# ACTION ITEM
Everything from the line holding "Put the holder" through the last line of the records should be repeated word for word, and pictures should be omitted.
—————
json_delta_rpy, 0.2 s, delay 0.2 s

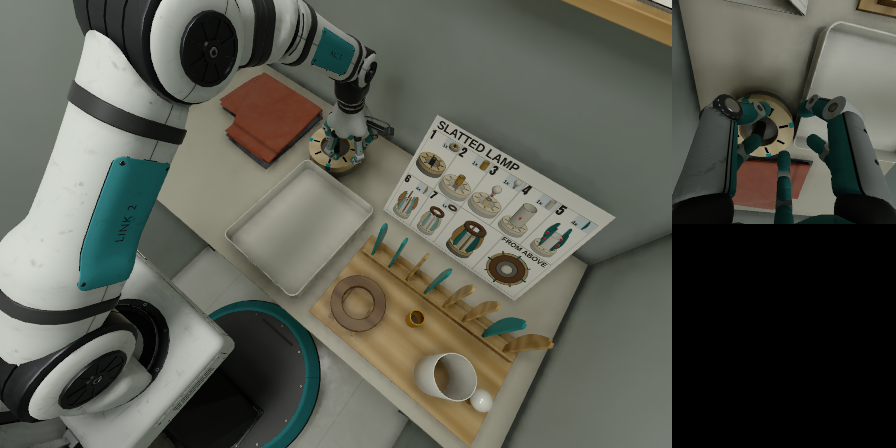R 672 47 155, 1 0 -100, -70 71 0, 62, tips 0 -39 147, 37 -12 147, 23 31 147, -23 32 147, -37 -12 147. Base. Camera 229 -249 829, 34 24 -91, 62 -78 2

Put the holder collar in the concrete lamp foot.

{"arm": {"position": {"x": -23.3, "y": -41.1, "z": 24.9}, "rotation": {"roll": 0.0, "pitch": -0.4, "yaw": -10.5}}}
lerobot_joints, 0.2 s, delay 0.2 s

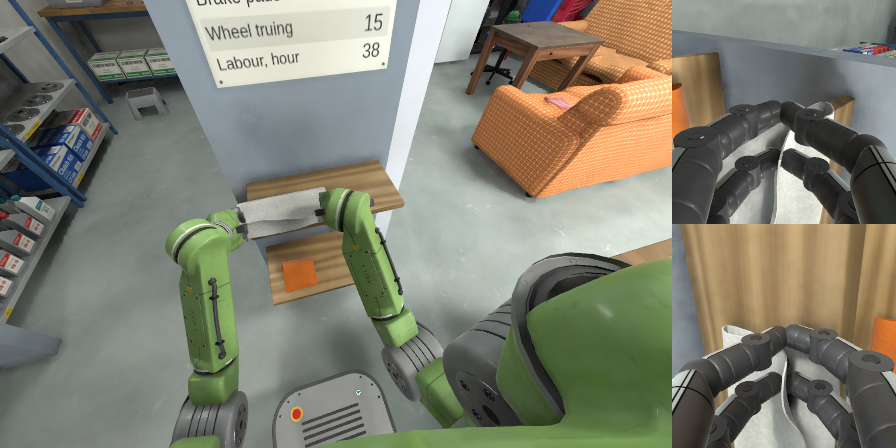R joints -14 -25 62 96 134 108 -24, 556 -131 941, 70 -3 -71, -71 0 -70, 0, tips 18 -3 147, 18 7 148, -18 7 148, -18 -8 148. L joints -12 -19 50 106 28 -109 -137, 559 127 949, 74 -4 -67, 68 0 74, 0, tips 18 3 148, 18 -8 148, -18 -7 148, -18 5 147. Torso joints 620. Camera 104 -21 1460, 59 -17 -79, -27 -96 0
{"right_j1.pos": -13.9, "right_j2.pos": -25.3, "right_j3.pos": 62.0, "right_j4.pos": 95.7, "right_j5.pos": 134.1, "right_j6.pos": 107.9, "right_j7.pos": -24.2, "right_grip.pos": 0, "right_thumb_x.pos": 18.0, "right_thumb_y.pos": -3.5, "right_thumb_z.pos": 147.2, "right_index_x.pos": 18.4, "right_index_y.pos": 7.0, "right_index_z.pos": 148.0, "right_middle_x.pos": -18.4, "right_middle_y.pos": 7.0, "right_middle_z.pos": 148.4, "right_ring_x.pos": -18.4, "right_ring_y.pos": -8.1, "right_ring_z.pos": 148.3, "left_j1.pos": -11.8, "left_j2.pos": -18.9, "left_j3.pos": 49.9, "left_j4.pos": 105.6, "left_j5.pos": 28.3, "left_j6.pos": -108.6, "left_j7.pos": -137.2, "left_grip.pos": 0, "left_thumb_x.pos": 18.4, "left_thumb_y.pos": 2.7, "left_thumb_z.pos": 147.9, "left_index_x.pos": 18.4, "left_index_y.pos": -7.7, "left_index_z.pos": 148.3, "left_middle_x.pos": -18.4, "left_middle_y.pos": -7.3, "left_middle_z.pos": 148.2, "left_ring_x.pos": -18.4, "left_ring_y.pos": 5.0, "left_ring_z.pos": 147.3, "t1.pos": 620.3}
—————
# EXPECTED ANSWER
Put the holder collar in the concrete lamp foot.

{"arm": {"position": {"x": -23.3, "y": -41.1, "z": 24.9}, "rotation": {"roll": 0.0, "pitch": -0.4, "yaw": -10.5}}}
lerobot_joints, 0.2 s, delay 0.2 s

R joints -14 -25 62 96 134 108 -24, 556 -131 941, 70 -3 -71, -71 0 -70, 0, tips 18 -3 147, 18 7 148, -18 7 148, -18 -8 148. L joints -12 -19 50 106 28 -109 -137, 559 127 949, 74 -4 -67, 68 0 74, 0, tips 18 3 148, 18 -8 148, -18 -7 148, -18 5 147. Torso joints 620. Camera 104 -21 1460, 59 -17 -79, -27 -96 0
{"right_j1.pos": -13.9, "right_j2.pos": -25.3, "right_j3.pos": 62.0, "right_j4.pos": 95.7, "right_j5.pos": 134.1, "right_j6.pos": 107.9, "right_j7.pos": -24.2, "right_grip.pos": 0, "right_thumb_x.pos": 18.0, "right_thumb_y.pos": -3.5, "right_thumb_z.pos": 147.2, "right_index_x.pos": 18.4, "right_index_y.pos": 7.0, "right_index_z.pos": 148.0, "right_middle_x.pos": -18.4, "right_middle_y.pos": 7.0, "right_middle_z.pos": 148.4, "right_ring_x.pos": -18.4, "right_ring_y.pos": -8.1, "right_ring_z.pos": 148.3, "left_j1.pos": -11.8, "left_j2.pos": -18.9, "left_j3.pos": 49.9, "left_j4.pos": 105.6, "left_j5.pos": 28.3, "left_j6.pos": -108.6, "left_j7.pos": -137.2, "left_grip.pos": 0, "left_thumb_x.pos": 18.4, "left_thumb_y.pos": 2.7, "left_thumb_z.pos": 147.9, "left_index_x.pos": 18.4, "left_index_y.pos": -7.7, "left_index_z.pos": 148.3, "left_middle_x.pos": -18.4, "left_middle_y.pos": -7.3, "left_middle_z.pos": 148.2, "left_ring_x.pos": -18.4, "left_ring_y.pos": 5.0, "left_ring_z.pos": 147.3, "t1.pos": 620.3}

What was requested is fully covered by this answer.